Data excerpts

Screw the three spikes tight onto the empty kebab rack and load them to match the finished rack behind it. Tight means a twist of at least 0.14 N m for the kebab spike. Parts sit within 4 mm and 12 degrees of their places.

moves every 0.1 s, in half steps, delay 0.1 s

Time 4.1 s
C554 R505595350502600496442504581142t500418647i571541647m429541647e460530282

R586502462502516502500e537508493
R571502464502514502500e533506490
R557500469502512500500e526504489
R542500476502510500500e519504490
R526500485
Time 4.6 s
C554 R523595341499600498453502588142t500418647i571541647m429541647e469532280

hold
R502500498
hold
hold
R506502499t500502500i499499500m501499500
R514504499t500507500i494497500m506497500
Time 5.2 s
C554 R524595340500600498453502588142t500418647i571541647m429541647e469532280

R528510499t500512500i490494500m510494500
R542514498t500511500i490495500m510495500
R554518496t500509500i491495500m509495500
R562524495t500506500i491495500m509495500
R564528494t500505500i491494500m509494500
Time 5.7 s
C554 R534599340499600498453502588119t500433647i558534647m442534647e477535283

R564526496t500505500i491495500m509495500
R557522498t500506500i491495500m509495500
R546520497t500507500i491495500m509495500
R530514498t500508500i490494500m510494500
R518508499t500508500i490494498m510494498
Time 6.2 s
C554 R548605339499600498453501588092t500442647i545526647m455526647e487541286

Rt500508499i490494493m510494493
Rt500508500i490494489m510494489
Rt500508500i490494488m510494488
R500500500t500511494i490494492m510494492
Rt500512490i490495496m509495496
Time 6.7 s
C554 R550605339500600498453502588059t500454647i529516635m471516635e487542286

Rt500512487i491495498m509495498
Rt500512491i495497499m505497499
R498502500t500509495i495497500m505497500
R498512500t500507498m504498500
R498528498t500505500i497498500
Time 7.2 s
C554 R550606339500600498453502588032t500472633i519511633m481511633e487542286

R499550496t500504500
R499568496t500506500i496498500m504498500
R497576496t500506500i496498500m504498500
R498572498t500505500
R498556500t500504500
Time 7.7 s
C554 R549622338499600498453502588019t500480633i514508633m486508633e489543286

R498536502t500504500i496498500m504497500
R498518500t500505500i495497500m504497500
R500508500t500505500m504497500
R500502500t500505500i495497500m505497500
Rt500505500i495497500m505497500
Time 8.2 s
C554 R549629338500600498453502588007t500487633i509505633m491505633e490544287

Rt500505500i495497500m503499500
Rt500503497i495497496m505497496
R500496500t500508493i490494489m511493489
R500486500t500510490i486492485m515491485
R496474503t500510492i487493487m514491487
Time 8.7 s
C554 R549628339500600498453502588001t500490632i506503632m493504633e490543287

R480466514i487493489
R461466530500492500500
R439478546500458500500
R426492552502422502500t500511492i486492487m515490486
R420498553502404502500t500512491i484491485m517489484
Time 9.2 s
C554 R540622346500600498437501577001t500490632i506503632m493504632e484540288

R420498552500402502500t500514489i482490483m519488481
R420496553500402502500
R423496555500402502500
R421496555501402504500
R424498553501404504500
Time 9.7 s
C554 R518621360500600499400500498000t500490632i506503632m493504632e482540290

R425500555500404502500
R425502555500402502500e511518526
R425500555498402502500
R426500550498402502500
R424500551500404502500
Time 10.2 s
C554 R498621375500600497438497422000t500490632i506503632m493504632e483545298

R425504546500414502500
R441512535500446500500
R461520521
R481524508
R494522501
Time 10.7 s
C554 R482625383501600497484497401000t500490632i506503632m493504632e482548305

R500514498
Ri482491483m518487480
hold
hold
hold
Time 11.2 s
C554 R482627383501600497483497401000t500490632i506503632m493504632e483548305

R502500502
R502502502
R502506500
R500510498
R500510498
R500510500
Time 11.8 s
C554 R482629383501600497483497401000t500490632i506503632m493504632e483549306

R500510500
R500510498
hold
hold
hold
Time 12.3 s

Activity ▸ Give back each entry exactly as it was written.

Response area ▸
Screw the three spikes tight onto the empty kebab rack and load them to match the finished rack behind it. Tight means a twist of at least 0.14 N m for the kebab spike. Parts sit within 4 mm and 12 degrees of their places.

moves every 0.1 s, in half steps, delay 0.1 s

Time 4.1 s
C554 R505595350502600496442504581142t500418647i571541647m429541647e460530282

R586502462502516502500e537508493
R571502464502514502500e533506490
R557500469502512500500e526504489
R542500476502510500500e519504490
R526500485
Time 4.6 s
C554 R523595341499600498453502588142t500418647i571541647m429541647e469532280

hold
R502500498
hold
hold
R506502499t500502500i499499500m501499500
R514504499t500507500i494497500m506497500
Time 5.2 s
C554 R524595340500600498453502588142t500418647i571541647m429541647e469532280

R528510499t500512500i490494500m510494500
R542514498t500511500i490495500m510495500
R554518496t500509500i491495500m509495500
R562524495t500506500i491495500m509495500
R564528494t500505500i491494500m509494500
Time 5.7 s
C554 R534599340499600498453502588119t500433647i558534647m442534647e477535283

R564526496t500505500i491495500m509495500
R557522498t500506500i491495500m509495500
R546520497t500507500i491495500m509495500
R530514498t500508500i490494500m510494500
R518508499t500508500i490494498m510494498
Time 6.2 s
C554 R548605339499600498453501588092t500442647i545526647m455526647e487541286

Rt500508499i490494493m510494493
Rt500508500i490494489m510494489
Rt500508500i490494488m510494488
R500500500t500511494i490494492m510494492
Rt500512490i490495496m509495496
Time 6.7 s
C554 R550605339500600498453502588059t500454647i529516635m471516635e487542286

Rt500512487i491495498m509495498
Rt500512491i495497499m505497499
R498502500t500509495i495497500m505497500
R498512500t500507498m504498500
R498528498t500505500i497498500
Time 7.2 s
C554 R550606339500600498453502588032t500472633i519511633m481511633e487542286

R499550496t500504500
R499568496t500506500i496498500m504498500
R497576496t500506500i496498500m504498500
R498572498t500505500
R498556500t500504500
Time 7.7 s
C554 R549622338499600498453502588019t500480633i514508633m486508633e489543286

R498536502t500504500i496498500m504497500
R498518500t500505500i495497500m504497500
R500508500t500505500m504497500
R500502500t500505500i495497500m505497500
Rt500505500i495497500m505497500
Time 8.2 s
C554 R549629338500600498453502588007t500487633i509505633m491505633e490544287

Rt500505500i495497500m503499500
Rt500503497i495497496m505497496
R500496500t500508493i490494489m511493489
R500486500t500510490i486492485m515491485
R496474503t500510492i487493487m514491487
Time 8.7 s
C554 R549628339500600498453502588001t500490632i506503632m493504633e490543287

R480466514i487493489
R461466530500492500500
R439478546500458500500
R426492552502422502500t500511492i486492487m515490486
R420498553502404502500t500512491i484491485m517489484
Time 9.2 s
C554 R540622346500600498437501577001t500490632i506503632m493504632e484540288

R420498552500402502500t500514489i482490483m519488481
R420496553500402502500
R423496555500402502500
R421496555501402504500
R424498553501404504500
Time 9.7 s
C554 R518621360500600499400500498000t500490632i506503632m493504632e482540290

R425500555500404502500
R425502555500402502500e511518526
R425500555498402502500
R426500550498402502500
R424500551500404502500
Time 10.2 s
C554 R498621375500600497438497422000t500490632i506503632m493504632e483545298

R425504546500414502500
R441512535500446500500
R461520521
R481524508
R494522501
Time 10.7 s
C554 R482625383501600497484497401000t500490632i506503632m493504632e482548305

R500514498
Ri482491483m518487480
hold
hold
hold
Time 11.2 s
C554 R482627383501600497483497401000t500490632i506503632m493504632e483548305

R502500502
R502502502
R502506500
R500510498
R500510498
R500510500
Time 11.8 s
C554 R482629383501600497483497401000t500490632i506503632m493504632e483549306

R500510500
R500510498
hold
hold
hold
Time 12.3 s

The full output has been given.